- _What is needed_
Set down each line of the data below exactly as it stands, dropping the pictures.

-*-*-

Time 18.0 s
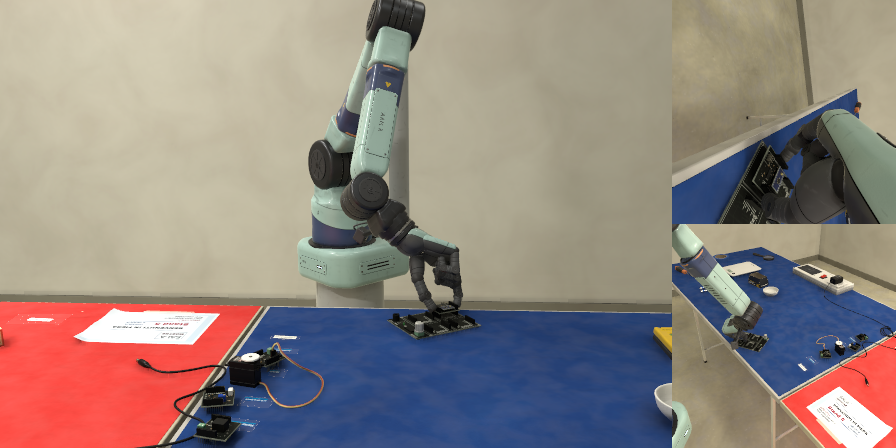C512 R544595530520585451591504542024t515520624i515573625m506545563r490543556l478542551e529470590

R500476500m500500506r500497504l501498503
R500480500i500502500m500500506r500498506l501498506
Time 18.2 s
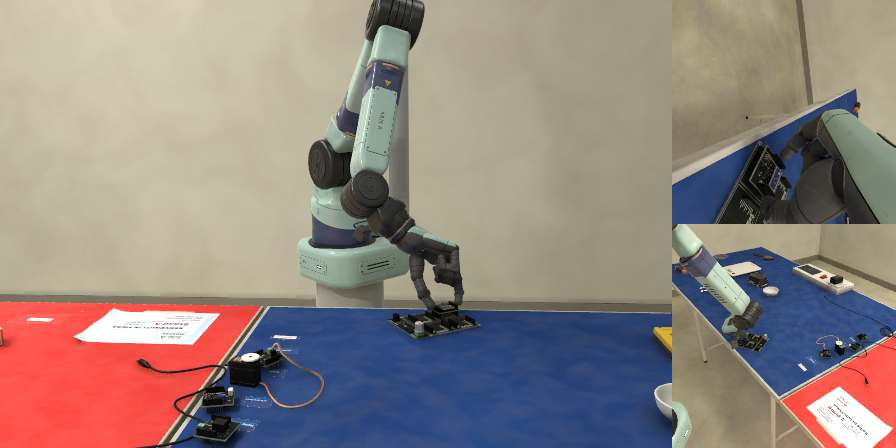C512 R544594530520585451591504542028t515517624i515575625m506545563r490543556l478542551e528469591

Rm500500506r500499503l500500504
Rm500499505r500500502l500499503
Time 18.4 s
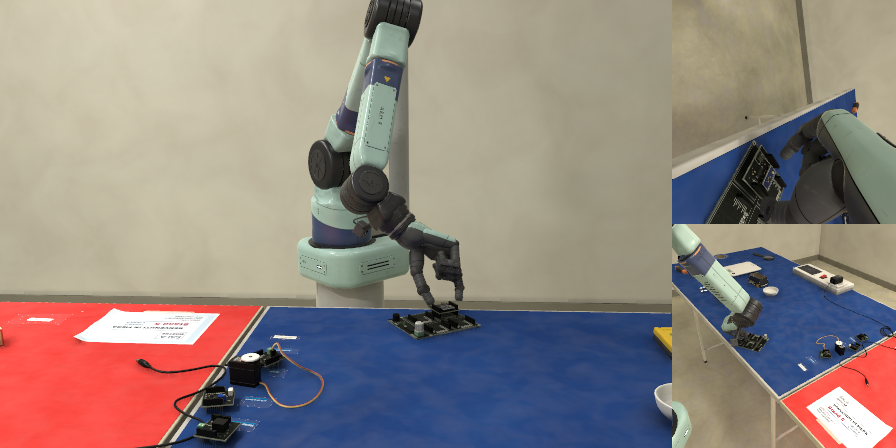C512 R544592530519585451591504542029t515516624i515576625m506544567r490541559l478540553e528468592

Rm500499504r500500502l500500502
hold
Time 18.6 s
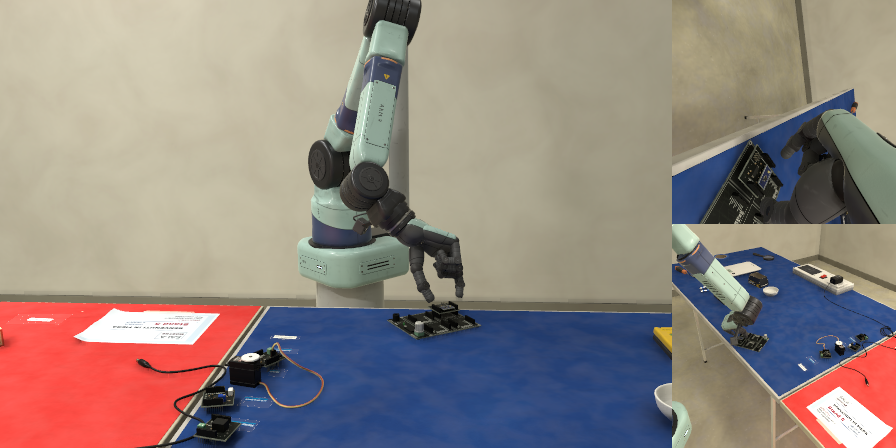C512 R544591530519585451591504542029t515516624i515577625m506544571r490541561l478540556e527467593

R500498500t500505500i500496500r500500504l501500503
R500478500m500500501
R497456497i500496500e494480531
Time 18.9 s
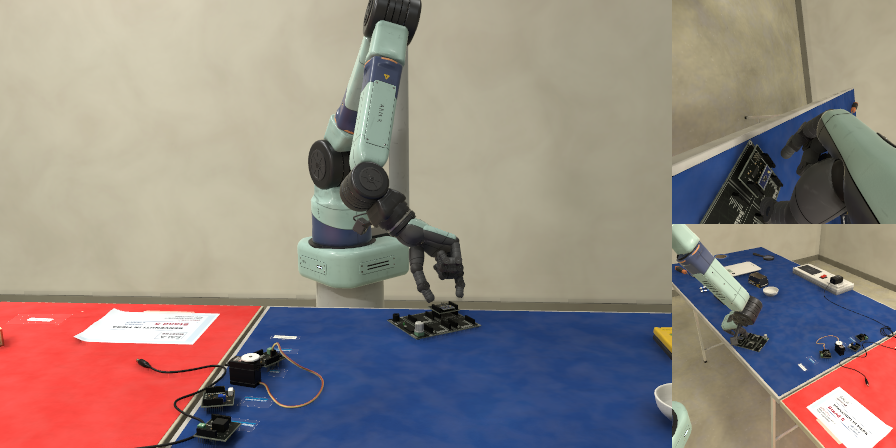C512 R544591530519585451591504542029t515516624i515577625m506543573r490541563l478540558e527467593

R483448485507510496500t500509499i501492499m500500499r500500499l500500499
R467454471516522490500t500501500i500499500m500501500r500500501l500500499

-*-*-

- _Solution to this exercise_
Time 18.0 s
C512 R544595530520585451591504542024t515520624i515573625m506545563r490543556l478542551e529470590

R500476500m500500506r500497504l501498503
R500480500i500502500m500500506r500498506l501498506
Time 18.2 s
C512 R544594530520585451591504542028t515517624i515575625m506545563r490543556l478542551e528469591

Rm500500506r500499503l500500504
Rm500499505r500500502l500499503
Time 18.4 s
C512 R544592530519585451591504542029t515516624i515576625m506544567r490541559l478540553e528468592

Rm500499504r500500502l500500502
hold
Time 18.6 s
C512 R544591530519585451591504542029t515516624i515577625m506544571r490541561l478540556e527467593

R500498500t500505500i500496500r500500504l501500503
R500478500m500500501
R497456497i500496500e494480531
Time 18.9 s
C512 R544591530519585451591504542029t515516624i515577625m506543573r490541563l478540558e527467593

R483448485507510496500t500509499i501492499m500500499r500500499l500500499
R467454471516522490500t500501500i500499500m500501500r500500501l500500499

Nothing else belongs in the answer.